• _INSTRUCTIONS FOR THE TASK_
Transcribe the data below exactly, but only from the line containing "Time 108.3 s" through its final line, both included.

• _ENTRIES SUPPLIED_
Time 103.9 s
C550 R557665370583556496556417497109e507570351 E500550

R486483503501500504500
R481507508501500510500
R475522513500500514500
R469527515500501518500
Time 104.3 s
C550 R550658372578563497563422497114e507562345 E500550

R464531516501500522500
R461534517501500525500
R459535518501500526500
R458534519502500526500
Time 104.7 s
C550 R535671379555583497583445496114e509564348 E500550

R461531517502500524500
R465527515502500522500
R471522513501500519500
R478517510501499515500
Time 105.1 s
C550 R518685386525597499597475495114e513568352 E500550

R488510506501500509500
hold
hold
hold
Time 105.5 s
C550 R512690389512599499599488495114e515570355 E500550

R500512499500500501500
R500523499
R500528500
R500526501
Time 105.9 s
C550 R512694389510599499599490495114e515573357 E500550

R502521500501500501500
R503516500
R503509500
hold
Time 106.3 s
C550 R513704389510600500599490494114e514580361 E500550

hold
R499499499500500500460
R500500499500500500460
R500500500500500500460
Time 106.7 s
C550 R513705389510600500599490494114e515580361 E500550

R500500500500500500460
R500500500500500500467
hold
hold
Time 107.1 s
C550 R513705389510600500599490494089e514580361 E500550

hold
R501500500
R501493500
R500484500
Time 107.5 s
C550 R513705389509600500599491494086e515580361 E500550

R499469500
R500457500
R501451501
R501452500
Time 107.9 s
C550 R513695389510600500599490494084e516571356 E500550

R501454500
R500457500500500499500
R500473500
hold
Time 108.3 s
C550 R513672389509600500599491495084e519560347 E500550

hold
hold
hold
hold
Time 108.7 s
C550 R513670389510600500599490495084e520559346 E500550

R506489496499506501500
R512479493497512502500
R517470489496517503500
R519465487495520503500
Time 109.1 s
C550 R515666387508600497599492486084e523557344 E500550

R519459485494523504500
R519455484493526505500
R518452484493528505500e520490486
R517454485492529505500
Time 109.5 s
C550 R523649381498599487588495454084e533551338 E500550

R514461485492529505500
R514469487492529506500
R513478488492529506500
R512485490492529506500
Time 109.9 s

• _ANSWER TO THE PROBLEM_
Time 108.3 s
C550 R513672389509600500599491495084e519560347 E500550

hold
hold
hold
hold
Time 108.7 s
C550 R513670389510600500599490495084e520559346 E500550

R506489496499506501500
R512479493497512502500
R517470489496517503500
R519465487495520503500
Time 109.1 s
C550 R515666387508600497599492486084e523557344 E500550

R519459485494523504500
R519455484493526505500
R518452484493528505500e520490486
R517454485492529505500
Time 109.5 s
C550 R523649381498599487588495454084e533551338 E500550

R514461485492529505500
R514469487492529506500
R513478488492529506500
R512485490492529506500
Time 109.9 s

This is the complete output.